Belfast shipyard workers successfully complete first barge in £18m Cory contract

The completed barge
The completed barge

WORKERS at Harland & Wolff's iconic Belfast shipyard have successfully completed fabrication of the first hull on two separate contracts to built 25 barges to be used to transport waste on the London's River Thames.

Shipyard owner H&W Group Holdings (formerly InfraStrata plc) was awarded the contracts last year by Cory Group and its subsidiary Riverside Energy Park, together worth more than £18 million.

Cory has just approved the hull for the first barge in Belfast, and the vessel will now pass into the painting hall prior to its delivery in the coming months.

The second barge will soon be completed, while work on the next two barges is also well advanced.

Fabrication is now being conducted simultaneously on all barges throughout the production hall, with numerous work stations set up and the project team tracking progress on a daily basis with the newly implemented ERP (enterprise resource planning) technology.
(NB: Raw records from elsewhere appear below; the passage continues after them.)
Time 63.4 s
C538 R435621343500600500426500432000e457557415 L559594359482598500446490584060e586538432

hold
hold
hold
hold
The work being undertaken on these barges has supported the facility in ramping up the workforce numbers and advancing vital shipyard skills which will be required for the recently awarded £1.6 billion Fleet Solid Support warship programme.
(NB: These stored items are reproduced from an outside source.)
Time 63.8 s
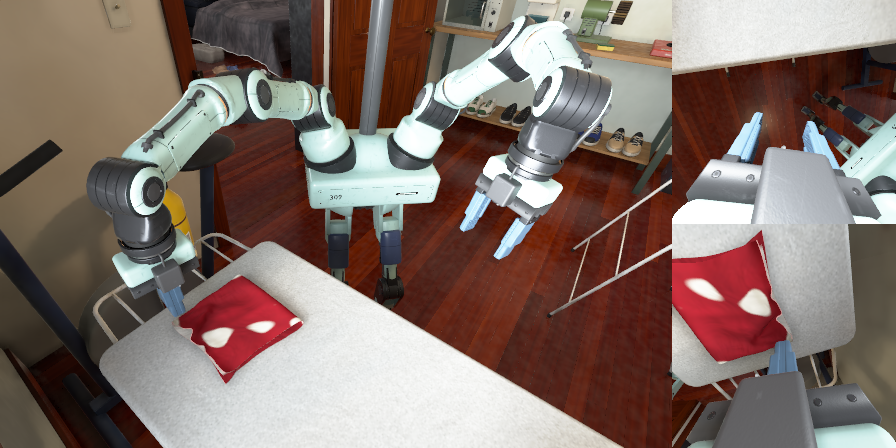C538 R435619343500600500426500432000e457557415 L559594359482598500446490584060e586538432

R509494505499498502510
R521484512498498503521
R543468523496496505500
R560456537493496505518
As part of that contract, H&W will be responsible for delivering work worth up to £800 million through the life of the programme, which will last seven years. It will commence this year, bringing long term employment and opportunities in Belfast until 2031.

John Wood, group chief executive at Harland & Wolff, said: "It's fantastic to walk round the fabrication halls in Belfast and see them being a hive of activity, with our apprentices putting into practice the skills they have learned from our experienced workforce.

"It has been fascinating to watch the adoption of new technology with our twin headed robotic welding line delivering production improvements by a magnitude of four to six times against conventional production and welding methods.

"I'm hugely encouraged with the progress being made and it is the perfect stepping stone towards full scale shipbuilding."

The barges are built to handle 655,000 tonnes of non-recyclable waste from London each year.

Cory Group is one of the UK's leading waste management and recycling companies and operates one of the country's biggest energy-from-waste facilities, with a unique river-based infrastructure on the Thames for delivering waste.